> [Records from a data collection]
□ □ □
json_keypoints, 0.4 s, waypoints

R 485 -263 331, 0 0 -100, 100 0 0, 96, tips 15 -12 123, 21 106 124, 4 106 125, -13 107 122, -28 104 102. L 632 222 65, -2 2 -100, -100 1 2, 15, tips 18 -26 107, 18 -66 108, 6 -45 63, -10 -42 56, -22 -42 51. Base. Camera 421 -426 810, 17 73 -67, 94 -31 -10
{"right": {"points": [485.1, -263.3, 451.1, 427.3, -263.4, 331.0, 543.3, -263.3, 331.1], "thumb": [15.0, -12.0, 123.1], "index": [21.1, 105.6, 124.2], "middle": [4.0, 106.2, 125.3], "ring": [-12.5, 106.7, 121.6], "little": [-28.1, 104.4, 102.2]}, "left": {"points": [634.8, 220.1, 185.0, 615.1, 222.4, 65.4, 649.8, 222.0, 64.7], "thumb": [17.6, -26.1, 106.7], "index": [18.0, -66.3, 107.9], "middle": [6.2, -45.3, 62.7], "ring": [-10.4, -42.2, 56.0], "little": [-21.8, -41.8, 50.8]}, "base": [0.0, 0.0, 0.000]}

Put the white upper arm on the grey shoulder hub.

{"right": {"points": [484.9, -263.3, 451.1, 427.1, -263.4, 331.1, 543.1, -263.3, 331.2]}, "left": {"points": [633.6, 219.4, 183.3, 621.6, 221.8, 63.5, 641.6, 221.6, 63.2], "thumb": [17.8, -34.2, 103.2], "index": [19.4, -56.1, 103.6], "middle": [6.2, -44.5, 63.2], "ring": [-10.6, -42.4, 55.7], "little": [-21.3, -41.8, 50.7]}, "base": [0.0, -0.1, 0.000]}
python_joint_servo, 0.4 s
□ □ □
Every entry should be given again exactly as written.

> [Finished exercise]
json_keypoints, 0.4 s, waypoints

R 485 -263 331, 0 0 -100, 100 0 0, 96, tips 15 -12 123, 21 106 124, 4 106 125, -13 107 122, -28 104 102. L 632 222 65, -2 2 -100, -100 1 2, 15, tips 18 -26 107, 18 -66 108, 6 -45 63, -10 -42 56, -22 -42 51. Base. Camera 421 -426 810, 17 73 -67, 94 -31 -10
{"right": {"points": [485.1, -263.3, 451.1, 427.3, -263.4, 331.0, 543.3, -263.3, 331.1], "thumb": [15.0, -12.0, 123.1], "index": [21.1, 105.6, 124.2], "middle": [4.0, 106.2, 125.3], "ring": [-12.5, 106.7, 121.6], "little": [-28.1, 104.4, 102.2]}, "left": {"points": [634.8, 220.1, 185.0, 615.1, 222.4, 65.4, 649.8, 222.0, 64.7], "thumb": [17.6, -26.1, 106.7], "index": [18.0, -66.3, 107.9], "middle": [6.2, -45.3, 62.7], "ring": [-10.4, -42.2, 56.0], "little": [-21.8, -41.8, 50.8]}, "base": [0.0, 0.0, 0.000]}

Put the white upper arm on the grey shoulder hub.

{"right": {"points": [484.9, -263.3, 451.1, 427.1, -263.4, 331.1, 543.1, -263.3, 331.2]}, "left": {"points": [633.6, 219.4, 183.3, 621.6, 221.8, 63.5, 641.6, 221.6, 63.2], "thumb": [17.8, -34.2, 103.2], "index": [19.4, -56.1, 103.6], "middle": [6.2, -44.5, 63.2], "ring": [-10.6, -42.4, 55.7], "little": [-21.3, -41.8, 50.7]}, "base": [0.0, -0.1, 0.000]}
python_joint_servo, 0.4 s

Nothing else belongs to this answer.